The reason buying the game in store is so important is because, at the end of the day, your local game store is a business. On a personal level, they want very much to support the community, and especially a community that supports them back! But on a professional level, they have to be able to pay their bills to continue doing that. Running events that have low to no profit margin (something that’s frustratingly common in this industry) means we need the players to make purchases to justify those events. If a majority of the players are buying everything online and not coming within two meters of the counter, we don’t see the need to carry the stock. If we aren’t carrying the stock, well, why would we run events for that game? Surely we could instead use that same play space for a different game that is going to be better for our store.

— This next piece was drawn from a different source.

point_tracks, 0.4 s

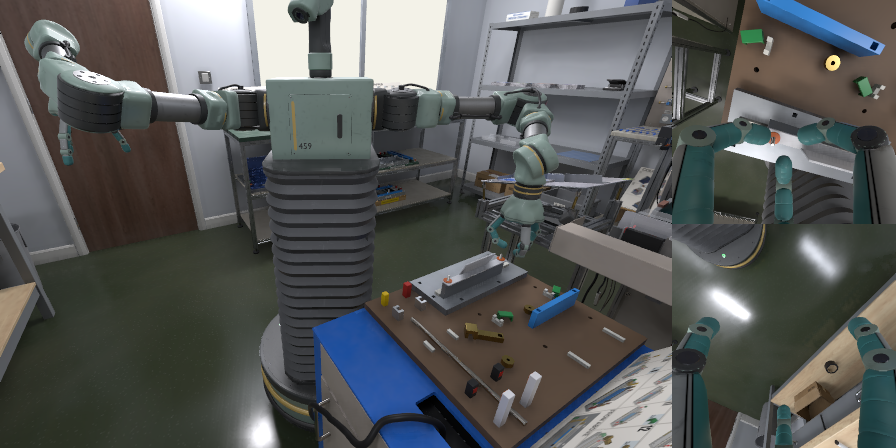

There just isn’t enough space.

Our store has the capacity to run one event at a time, so our challenge is scheduling them. We need to have them taking place during a time when players are available (typically evenings and weekends), but also fit within our opening hours wherever possible. Events on average run for 3-4 hours, so we can fit one event per day on weekends (where we are only open 5-6 hours a day, for reasons we discuss below). We normally close by 5pm or 6:30pm on weekdays too, so that makes things difficult. The result is that we do two events outside our normal opening times (Beginners D&D on Wednesdays, and Friday Night Magic on Fridays) and anything else takes place on the weekends. Pokemon runs every Sunday, leaving us one day – Saturday – for every other game we want to run. Most months have four Saturdays in them, meaning typically we can run four Saturday game events per month.

Now when we only have four Saturdays per month to fit in every other game we want to run, how do we choose? Our rotation typically reserves one Saturday for a Magic: The Gathering event (as we have a large number of players who have told us they can only do weekends). We also want to fit in Marvel Champions and RPG one shots as these are things we are regularly asked for by a large number of people, so that takes another two Saturday slots. The one slot left will often be aimed at some kind of board game event, but can vary depending on what else is going on (such as Free Comic Book Day, national holidays, prereleases, etc). It just doesn’t leave a lot of wiggle room to be adding in new games, particularly if we don’t know if there’s an audience!

So why not open more hours / do more evenings to fit in more events?

Short answer: work/life balance.

Long answer: Running a comic and game store involves a lot of work that isn’t seen by most people. With only two of us (and no capacity to hire anyone), most of that extra work has to be done outside our opening times, typically before we open in the morning or at home in the evenings. Additionally, this is an industry that has new releases every week of the year bar one (the time between Christmas and New Year is blissfully quiet), so taking a week off to recharge that energy is not an option. In fact, we typically only close our store when we have no realistic alternative, such as for significant physical or mental illness, emergencies, or circumstances completely out of our control, like comic delivery problems or extreme weather warnings.

Adding additional hours across the week would mean pushing all the things that can’t be done while we’re open to a different time in that week – and since every day is pretty much a full day, that would require me to work on my day off. While I will give a lot of my time and energy to the store and the community, losing my one day off a week is likely to lead to complete burn out – at which point we wouldn’t be able to run any events at all.

The best way to see the events you want in store is to talk to your local store.

If you want to play a particular game in store, tell the store you want it. Turn up if they run it. Order that game from them, or buy it from them if it’s already in stock. Encourage other players you know to do the same. Do all these things regularly, so they know your interest is genuine. If you have the time, energy, and inclination, ask how you can help them build the community further. All of these things will help your local store and other local players, and help you have more events to play in!